De ratones y veganos (y zapatos)
Curiosa dualidad, o por qué las personas no se pueden encasillar:
-
Tenemos a un individuo “A” que publicó con otros en el año 2002 un estudio sobre activación neuronal en bebés, en la revista científica Neuroimage. Aquí está el enlace y pulsando sobre el nombre, “Hershlag N.”, o buscandolo en Google, se llega a esta persona.
Los individuos A y B, como se veía venir, son la misma persona. (Y además hace cine).
A mí al menos me deja pensativo cómo alguien que se ha graduado con honores y ha estudiado psicología en Harvard sacando las notas más altas, al mismo tiempo sigue una filosofía que mantiene que no es ético por parte del Homo Sapiens utilizar a los animales de ningún modo porque esto infringiría sus derechos; por ejemplo, mantenerlos en granjas o usarlos para la investigación
. (¡Investigación! ¿Esto incluye los derechos a una vida digna de la mosca drosophila? ¿Los biólogos veganos diseccionan sapos en Harvard o a ellos les dan muñecos de la rana Gustavo?).

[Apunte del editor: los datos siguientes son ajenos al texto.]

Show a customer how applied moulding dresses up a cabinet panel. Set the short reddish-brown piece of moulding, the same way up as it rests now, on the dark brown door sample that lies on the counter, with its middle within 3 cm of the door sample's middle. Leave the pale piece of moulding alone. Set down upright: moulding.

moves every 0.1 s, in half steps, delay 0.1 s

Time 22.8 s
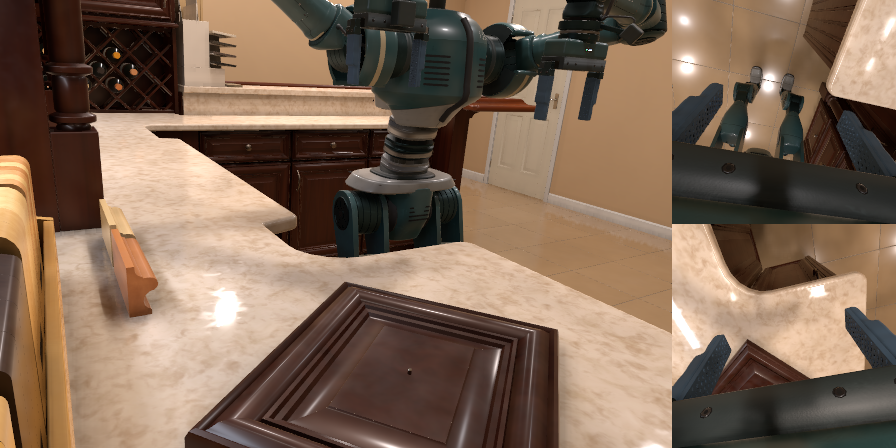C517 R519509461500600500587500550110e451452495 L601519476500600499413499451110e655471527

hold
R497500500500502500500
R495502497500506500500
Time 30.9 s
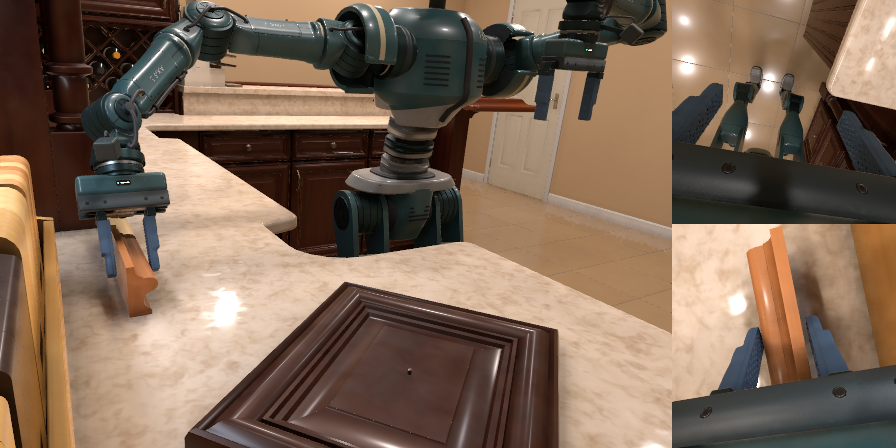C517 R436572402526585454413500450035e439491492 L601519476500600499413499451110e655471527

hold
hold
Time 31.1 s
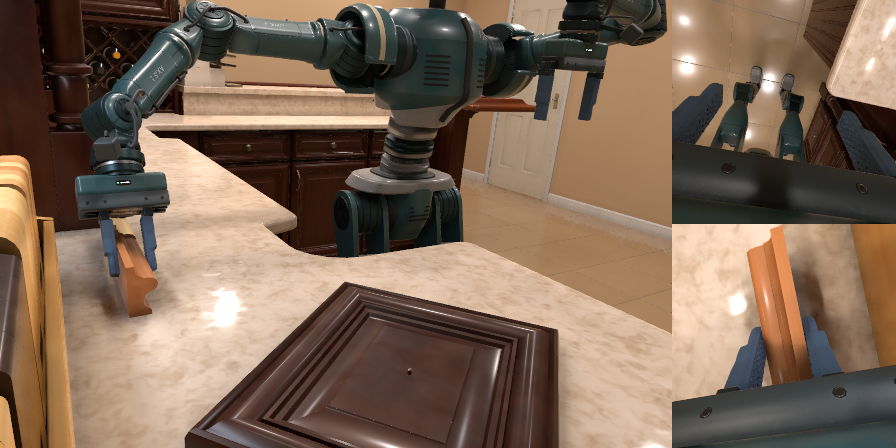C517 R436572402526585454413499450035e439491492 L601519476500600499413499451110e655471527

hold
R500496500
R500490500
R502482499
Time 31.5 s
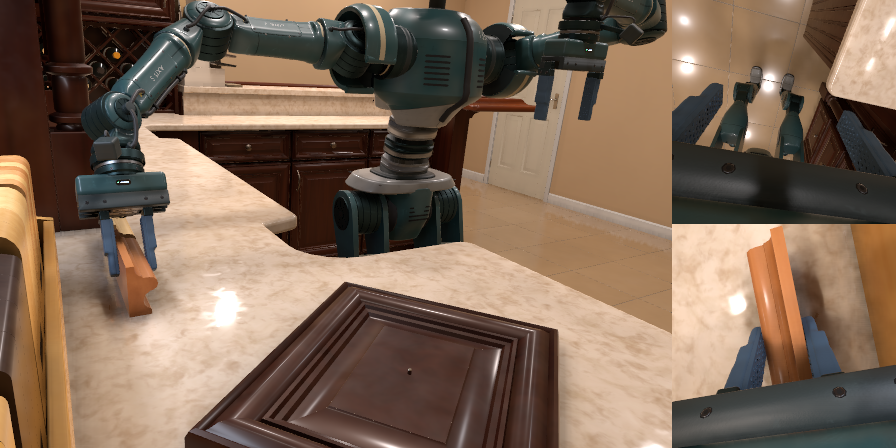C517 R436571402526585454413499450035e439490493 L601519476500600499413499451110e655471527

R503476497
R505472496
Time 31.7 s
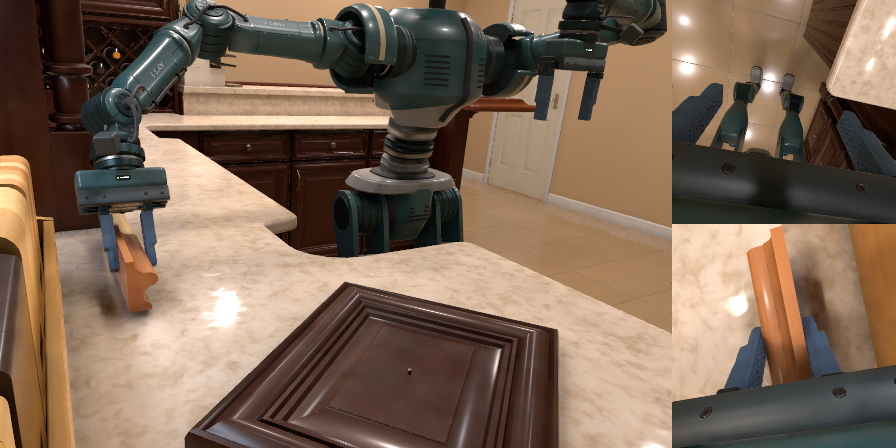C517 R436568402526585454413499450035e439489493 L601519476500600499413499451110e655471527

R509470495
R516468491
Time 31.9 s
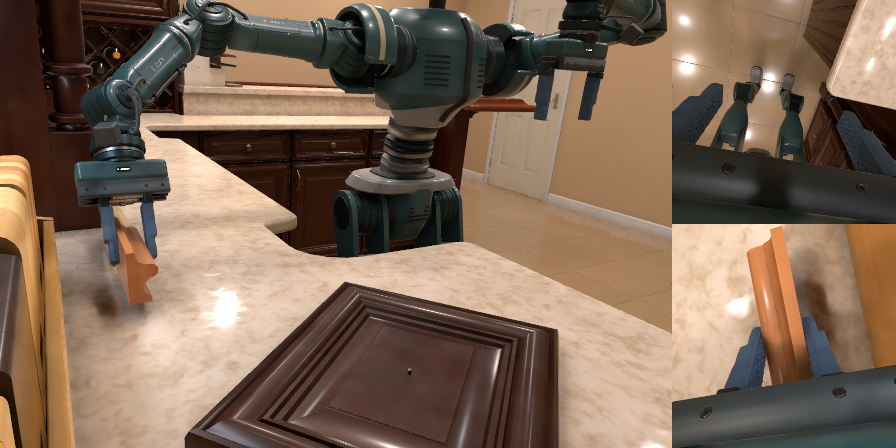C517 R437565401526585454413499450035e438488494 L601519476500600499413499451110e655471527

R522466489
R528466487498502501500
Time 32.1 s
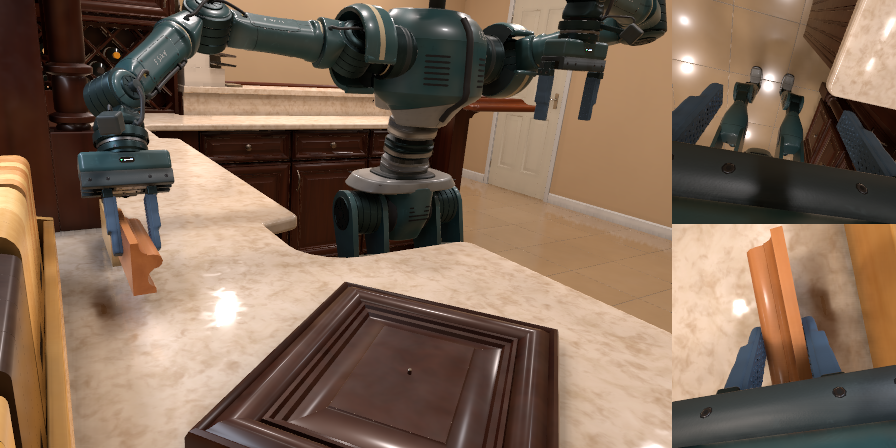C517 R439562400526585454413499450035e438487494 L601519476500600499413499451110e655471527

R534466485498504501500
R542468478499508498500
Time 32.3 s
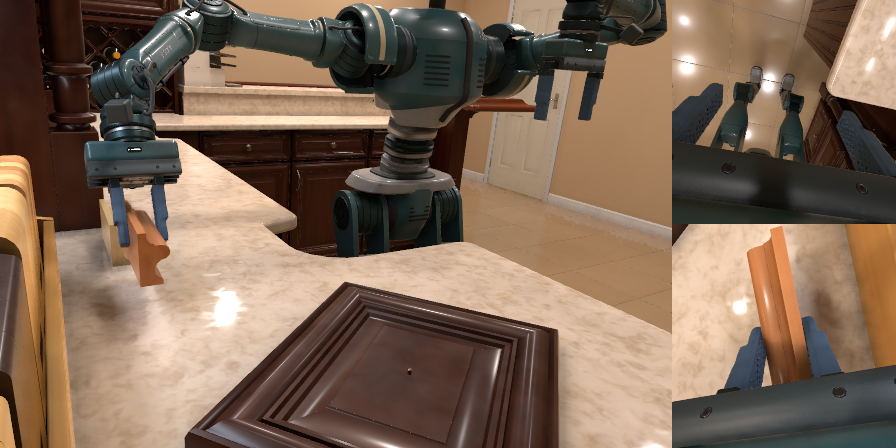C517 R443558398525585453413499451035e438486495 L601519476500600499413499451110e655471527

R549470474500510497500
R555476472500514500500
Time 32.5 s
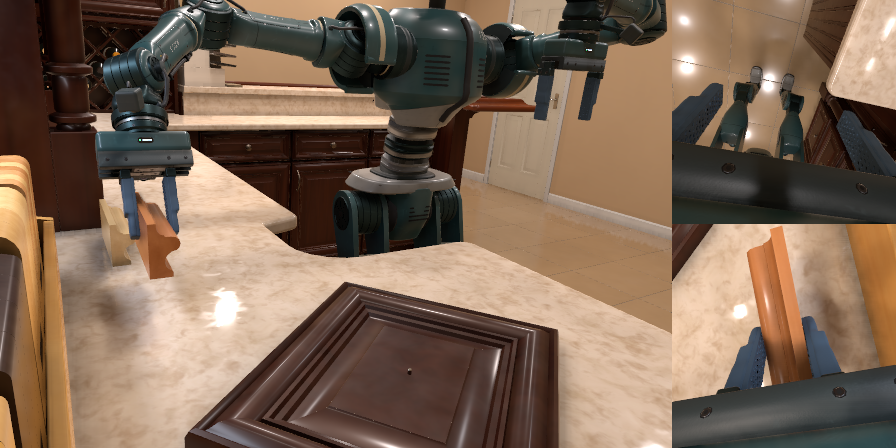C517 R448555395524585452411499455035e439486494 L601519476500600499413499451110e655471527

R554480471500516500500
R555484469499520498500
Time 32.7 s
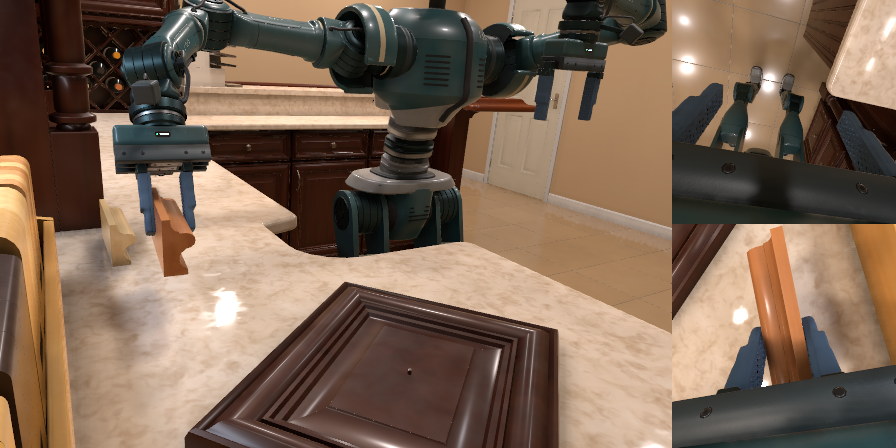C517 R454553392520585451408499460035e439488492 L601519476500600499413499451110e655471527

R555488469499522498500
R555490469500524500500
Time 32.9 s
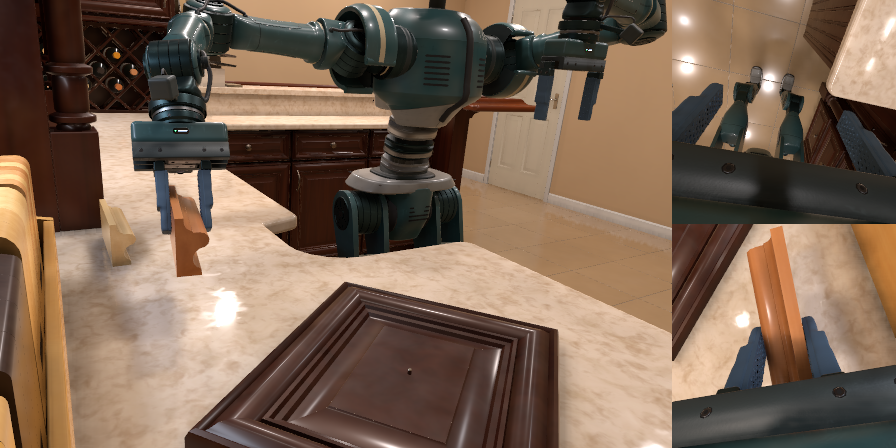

Personalmente creo que el veganismo es ni más ni menos lo que sus seguidores dicen que es: una filosofía o modo de vida, similar en sus planteamientos éticos a una religión en el sentido de que no es una ciencia y sus argumentos se toman como una cuestión de fe (y suenan como mandamientos: no comas animales, no lleves pieles, no experimentes con animales, no uses animales como entretenimiento, no abuses de los animales). Si fuera por ellos, no habría avances en la investigación contra el cáncer o el parkinson ya que los humanos no debemos conculcar los derechos de los ratones.
En fin, que la formación científica y las creencias personales pueden tener una cierta correlación pero no se puede usar una sola de ellas para clasificar a nadie (si no, que le pregunten a James Watson). Y de Natalie Portman, psicóloga de carrera y activista vegana, me voy a quedar con la etiqueta de “actriz” que me gusta más.
Natalie Portman presentando zapatos vegetarianos. (Fuente: Bushi Comics) Ignoramos si se los comen o los plantan al terminar la gala. (¿Y con qué estará hecho su vestido?)